Powering the Internet with Base64
Diving into the mechanics of base64 encoding
Base64 is ubiquitous on the Internet right now. Sometimes it seems like every request, every URL and every file is being encoded in base64 format! As a programmer, base64 certainly feels like a daily fact of life.
Every time I use base64, I can’t help but wonder how it works. What is the dark magic hiding underneath the hood when you type base64_encode()? Today, we’ll dive into the specifics of base64 and find out.
What is base64 encoding?
Base64 is a binary to ASCII encoding scheme. It is designed as a way to transfer binary data reliably across channels that have limited support for different content types.
A base64 encoded string looks like this:
V2hhdCBoYXBwZW5zIHdoZW4geW91IGJhc2U2NCgpPw==Base64 characters only use the same 64 characters that are present in most character sets. They are:
- Upper case alphabet characters A-Z.
- Lower case alphabet characters a-z.
- Number characters 0–9.
- And finally, characters + and /.
- The = character is used for padding.
These characters are generally implemented by most character sets and are not often used as controlled characters in Internet protocols. So when you encode content with base64, you can be fairly confident that your data is going to arrive uncorrupted.

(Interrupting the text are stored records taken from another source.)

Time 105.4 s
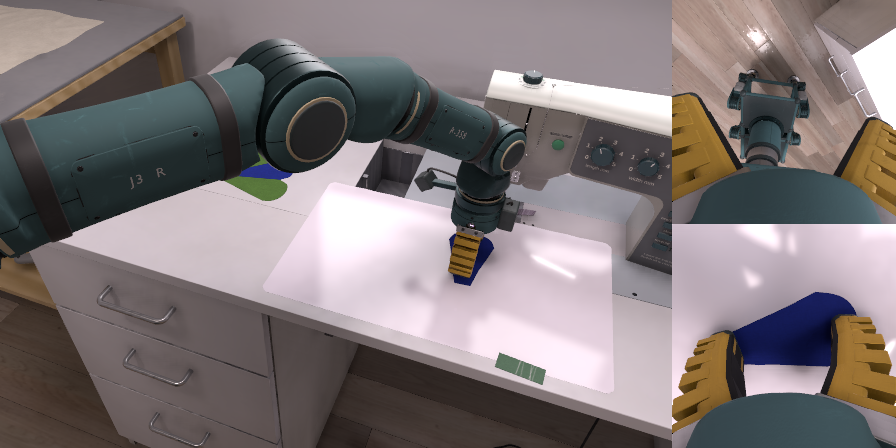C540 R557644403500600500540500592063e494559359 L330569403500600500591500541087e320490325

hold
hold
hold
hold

Whereas when you transfer your data in their original, “bits and bytes” state, the data might be screwed up due to protocols misinterpreting special characters.
What is it used for?
The original use case for base64 was simply as a safe way to transmit data across machines. Overtime, base64 has been integrated into the implementation of certain core Internet technologies such as encryption and file embedding.
Data transmission: Base64 can simply be used as a way to transfer and store data without the risk of data corruption. It is often used to transmit JSON data and cookie information for a user.
File embedding: Base64 can be used to embed files within scripts and webpages, so as to avoid depending on external files. Email attachments are also often sent this way.
Data obfuscation: Base64 can be used to obfuscate data since the resulting text is not human readable. However, this should not be used as a security mechanism as the encoding is easily reversible.
Data hashing: Data hashing schemes such as SHA and MD5 often produce results that are not readable or transmittable. Therefore, hashes are almost always base64 encoded so that they could be easily displayed and used for file integrity checks.
Cryptography: Similarly, encrypted data often contain sequences of bytes that are not easily transmitted or stored. When encrypted data needs to be stored in a database or sent over the Internet, base64 is often used. In addition to cyphertext, public key certificates and other encryption keys are also commonly stored in base64 format.
Other transfer-safe encoding schemes
But why is base64 so widely used? Aren’t there other transfer-safe encoding schemes, like Hex and Decimal?This is because base64 is very compact compared to other transfer-safe encoding schemes.
For example, Hex encoding encodes each byte as a pair of Hex characters. This means that each byte of data would become two bytes after encoding.
Whereas Decimal is even less efficient: each byte of data would be represented as three numbers, which means that each byte of unencoded data would take up three bytes as encoded data.
Base64 maps every three bytes of data into four bytes of encoded data. This means that the data would only bloat 4/3 times once it’s base64 encoded.
How does base64 work?
Base64 encoding converts every three bytes of data (three bytes is 3*8=24 bits) into four base64 characters.
Each six-bit sequence is uniquely mapped to one of the 64 characters used:
For example, the text Hi! has the binary representation of
01001000 01101001 00100001Which makes up a total of three bytes (24 bits). Base64 encoding will divide the binary data up to six-bit chunks and map them to a base64 character according to the table above.
010010 | 000110 | 100100 | 100001
S G k hTherefore, the base64 encoding of Hi! is SGkh.
Padding
When the number of characters to be encoded does not come with a multiple of six bits, zeros will be used to complete the last six-bit sequence.
For example, the text Hi has the binary representation of:
01001000 01101001The binary representation only contains 16 bits, which is not divisible by six.
010010 | 000110 | 1001To encode the text properly, base64 will add zeros to the end of the bit sequence.
010010 | 000110 | 100100 |
S G k = So the base64 representation of Hi is SGk=. (The = padding character is added so that the last encoded block will have four base64 characters.)
Decoding base64
To decode base64, you simply have to reverse the above operation:
- First, you remove any padding characters from the end of the encoded string.
- Then, you translate each base64 character back to their six-bit binary representation.
- Finally, you divide the bits into byte-sized (eight-bit) chunks and translate the data back to its original format.
Other base64 implementations
Apart from the standard base64 encoding scheme that was mentioned above, there are many different implementations of base64 for specific use cases. For example:
- Base64 for filenames uses “-” in place of “/”. This is to work around the fact that Unix and Windows filenames cannot contain the character “/” since it’s used in file paths.
- Base64 for URLs uses “-” and “_” in the place of “+” and “/” and omits padding the encoded string with “=”. This is because URLs require special characters like +, / and = to be URL encoded into %2b, %2f and %3d, which makes the encoded string unnecessarily long.
And that’s the basics of how base64 encoding works! Base64 is a simple yet powerful way of encoding binary data, and it powers a lot of our Internet. Thanks for reading!